Cette photo fournie par l'agence marocaine de presse (MAP) le 20 septembre 2023, montre le roi du Maroc Mohammed VI présidant une séance de travail consacrée au programme de reconstruction et de mise à niveau générale des régions affectées par le séisme d'Al Haouz, le 20 septembre au Palais Royal dans la capitale Rabat. (AFP).
Short Url
Publié le Mercredi 04 octobre 2023

Séisme au Maroc: un plan Marshall lancé par le roi pour la phase de reconstruction

  • Frappé le 8 septembre dernier par un séisme sans précédent qui a fait plus de 2 900 morts, le Maroc a pris les devants afin de gérer avec célérité cette catastrophe
  • Les actions d’urgence de la première phase portent sur quelque 50 000 logements totalement ou partiellement détruits dans les cinq provinces touchées

CASABLANCA: Frappé le 8 septembre dernier par un séisme sans précédent qui a fait plus de 2 900 morts, le Maroc a pris les devants afin de gérer avec célérité cette catastrophe qui a détruit des dizaines de villages dans la région d’Al-Haouz, près de Marrakech. Quelques heures après cette catastrophe, le roi Mohammed VI a organisé une réunion de travail à laquelle toutes les parties prenantes étaient présentes. L’objectif était de mettre en place dans les plus brefs délais un programme d’urgence de relogement et de prise en charge des sinistrés ainsi qu’un plan de reconstruction.

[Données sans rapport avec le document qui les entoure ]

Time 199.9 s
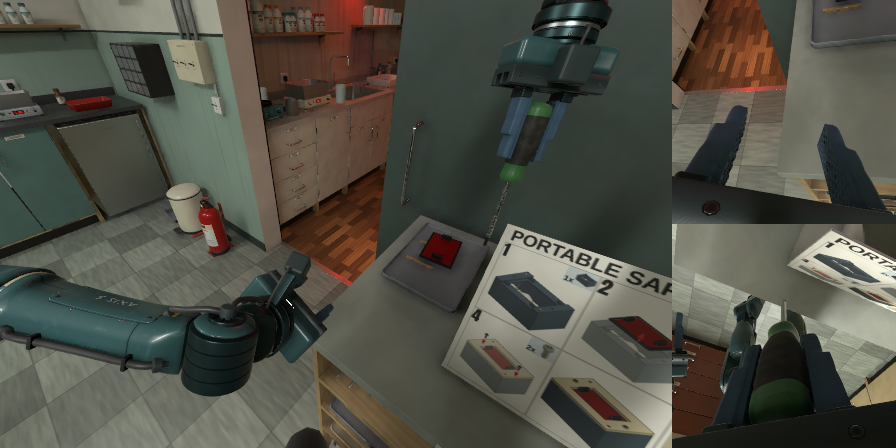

À peine cinq jours plus tard, un programme de grande envergure a été lancé par le souverain, décliné en deux phases. La première concerne la prise en charge des personnes les plus affectées par le séisme, alors que la seconde prévoit un vaste chantier de reconstruction qui façonnera toute la région affectée par le tremblement de terre; sa mise en œuvre nécessitera 120 milliards de dirhams (1 dirham marocain = 0,092 euro).

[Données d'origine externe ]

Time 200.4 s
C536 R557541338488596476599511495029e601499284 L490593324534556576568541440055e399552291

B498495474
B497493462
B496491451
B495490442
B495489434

Les actions d’urgence de la première phase portent sur quelque 50 000 logements totalement ou partiellement détruits dans les cinq provinces touchées. Des solutions de relogement provisoire sur place et dans des structures conçues pour résister au froid et aux intempéries ont ainsi été proposées aux 4,2 millions d’habitants concernés. La rapidité de cette prise en charge a été saluée par les populations locales, qui redoutaient la lenteur des actions. En effet, une vague de froid devait prochainement toucher cette région de l’Atlas.

Le souverain a demandé que les enfants orphelins soient recensés et que leur soit octroyé le statut de pupille de la nation.

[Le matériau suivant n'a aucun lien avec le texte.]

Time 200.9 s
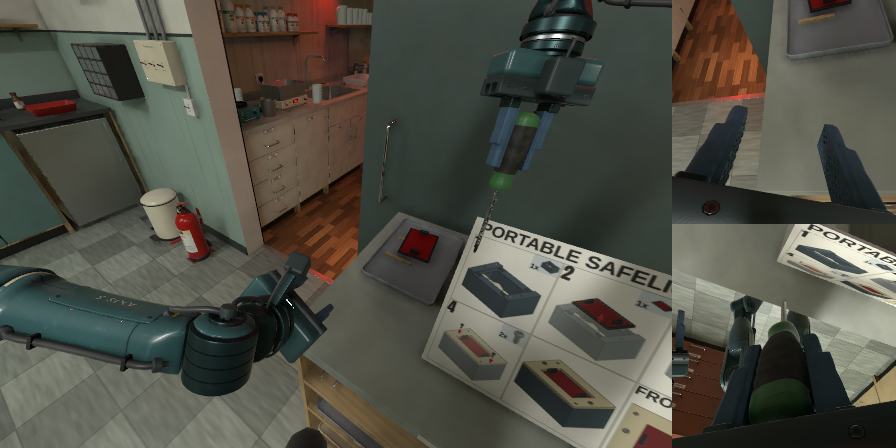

L’État a également décidé d’accorder une aide d’urgence de 30 000 dirhams à tous les ménages victimes du séisme ainsi que des aides directes de 140 000 dirhams pour les logements totalement détruits et de 80 000 dirhams pour la réhabilitation des habitations partiellement effondrées.

Cette série de mesures a été accompagnée par une prise en charge des enfants et des étudiants de cette région. Le but est que ces derniers poursuivent leurs études dans les plus brefs délais et dans de bonnes conditions. C’est ainsi que la priorité leur a été accordée afin qu’ils bénéficient de bourses universitaires ainsi que de services gratuits d'hébergement et de restauration. Le souverain a demandé que les enfants orphelins soient recensés et que leur soit octroyé le statut de pupille de la nation.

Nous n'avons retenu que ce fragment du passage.